In March of 1997, the Brussels Translation Group N.V. (“BTG”) was established, purportedly to develop machine translation software. (¶ 81.) Artesia provided the initial financing to allow BTG to operate. Id. That same year, L & H purported to license software and provide engineering services to BTG in exchange for millions of dollars in fees and royalties. (¶¶ 82, 83.) Artesia loaned BTG $22.9 million. (If SI.) It loaned these funds to BTG so that BTG would use them to pay L & H, which would then pass the money off to investors as legitimate L & H licensing revenue. Id. From 1997 through 1999, L & H improperly recorded almost $35 million in revenues from the BTG transaction. (¶ 84.) At the end of the contract, in June 1999, L & H purchased BTG for $59 million.
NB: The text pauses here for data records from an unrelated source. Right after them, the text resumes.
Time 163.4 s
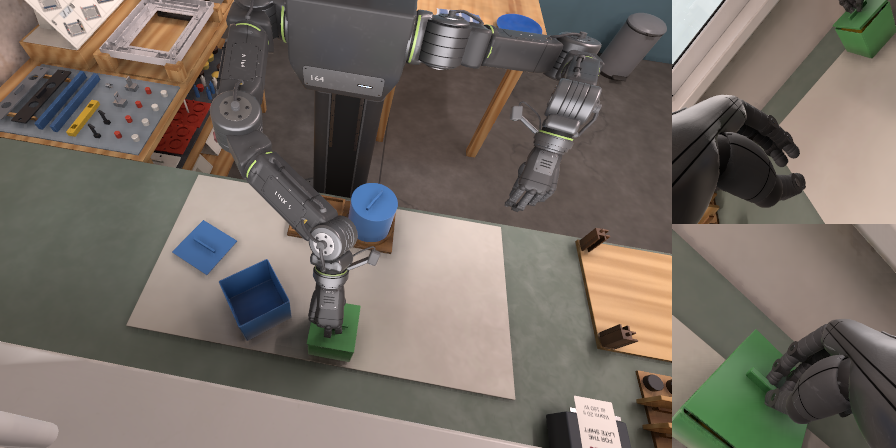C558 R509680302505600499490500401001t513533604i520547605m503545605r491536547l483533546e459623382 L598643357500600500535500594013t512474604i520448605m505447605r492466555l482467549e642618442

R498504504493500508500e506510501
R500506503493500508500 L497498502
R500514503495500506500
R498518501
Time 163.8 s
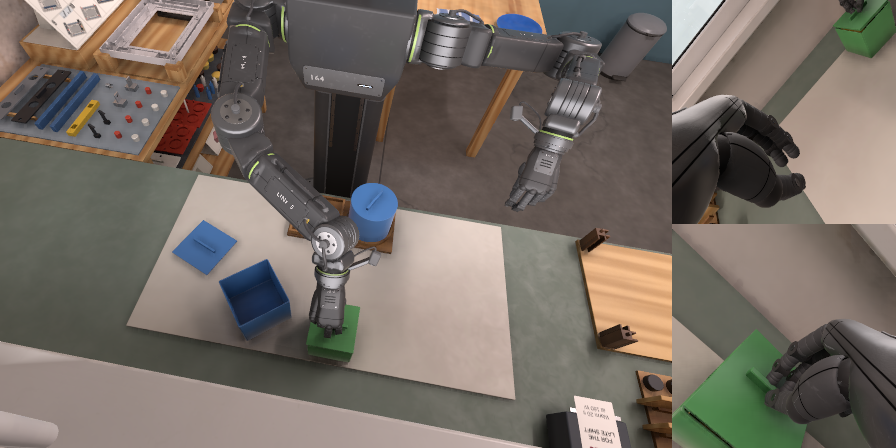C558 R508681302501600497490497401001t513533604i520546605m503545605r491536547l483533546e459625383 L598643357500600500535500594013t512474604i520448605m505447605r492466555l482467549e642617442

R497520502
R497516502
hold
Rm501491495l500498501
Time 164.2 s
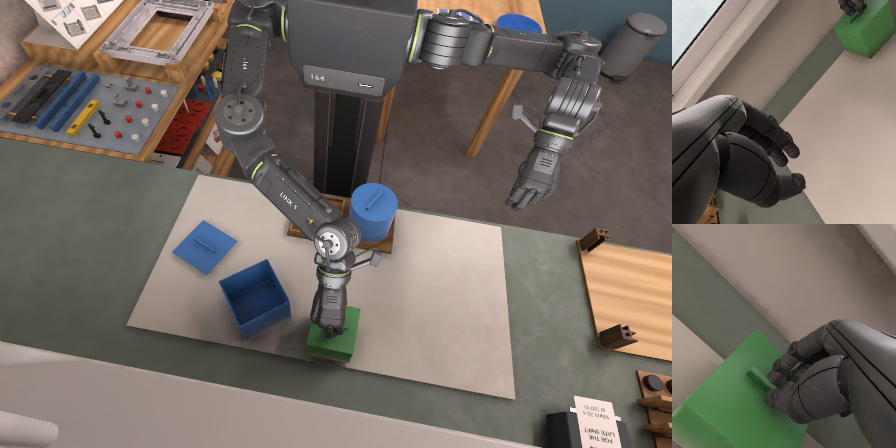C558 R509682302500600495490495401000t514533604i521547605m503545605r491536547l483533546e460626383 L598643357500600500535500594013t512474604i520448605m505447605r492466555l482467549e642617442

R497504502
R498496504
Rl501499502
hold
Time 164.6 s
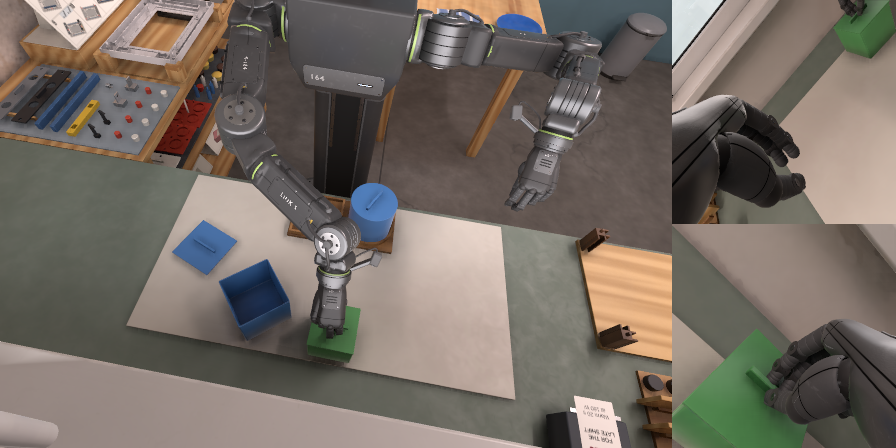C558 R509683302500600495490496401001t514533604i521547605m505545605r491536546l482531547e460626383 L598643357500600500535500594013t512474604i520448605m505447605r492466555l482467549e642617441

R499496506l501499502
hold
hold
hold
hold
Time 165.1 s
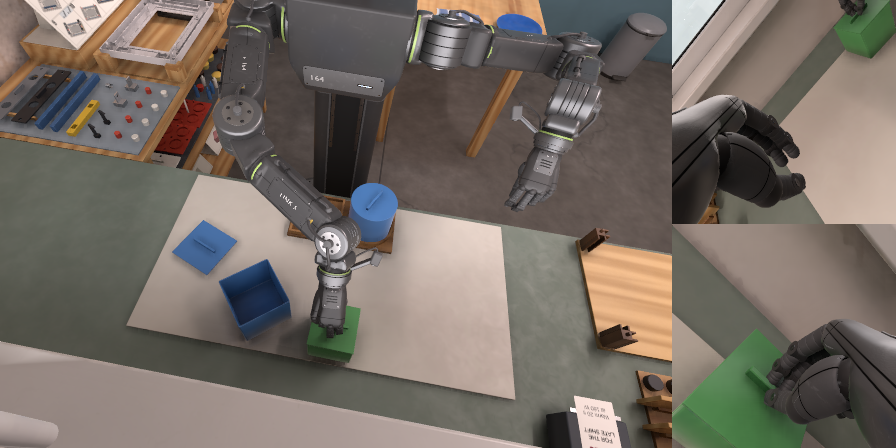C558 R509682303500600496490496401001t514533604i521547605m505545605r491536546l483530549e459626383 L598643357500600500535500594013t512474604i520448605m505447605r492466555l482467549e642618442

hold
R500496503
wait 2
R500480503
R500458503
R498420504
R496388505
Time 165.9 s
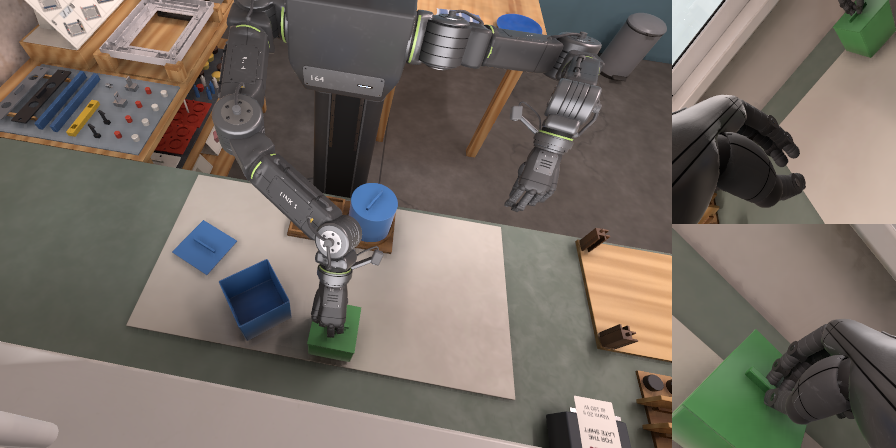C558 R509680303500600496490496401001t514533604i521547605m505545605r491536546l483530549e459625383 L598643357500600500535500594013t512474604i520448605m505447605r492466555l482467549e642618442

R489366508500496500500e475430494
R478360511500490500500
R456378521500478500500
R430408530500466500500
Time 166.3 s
Id. The sole purpose of the BTG transaction was to inflate L & H’s reported financial results. (¶ 85.)

Beginning in 1998, Artesia provided L & H and L & H’s senior officers — Lernout, Hauspie, and Willaert (“Senior Officers”) — with funding for the Language Development Companies (“LDCs”) and Cross-Language Development Companies (“CLDCs”) in order to expand L & H’s generation of fictitious revenue. (¶ 97.) Artesia and L & H agreed that L & H would create a series of holding companies financed by Artesia. (Id.) These holding companies were used to finance multiple LDCs. (Id.)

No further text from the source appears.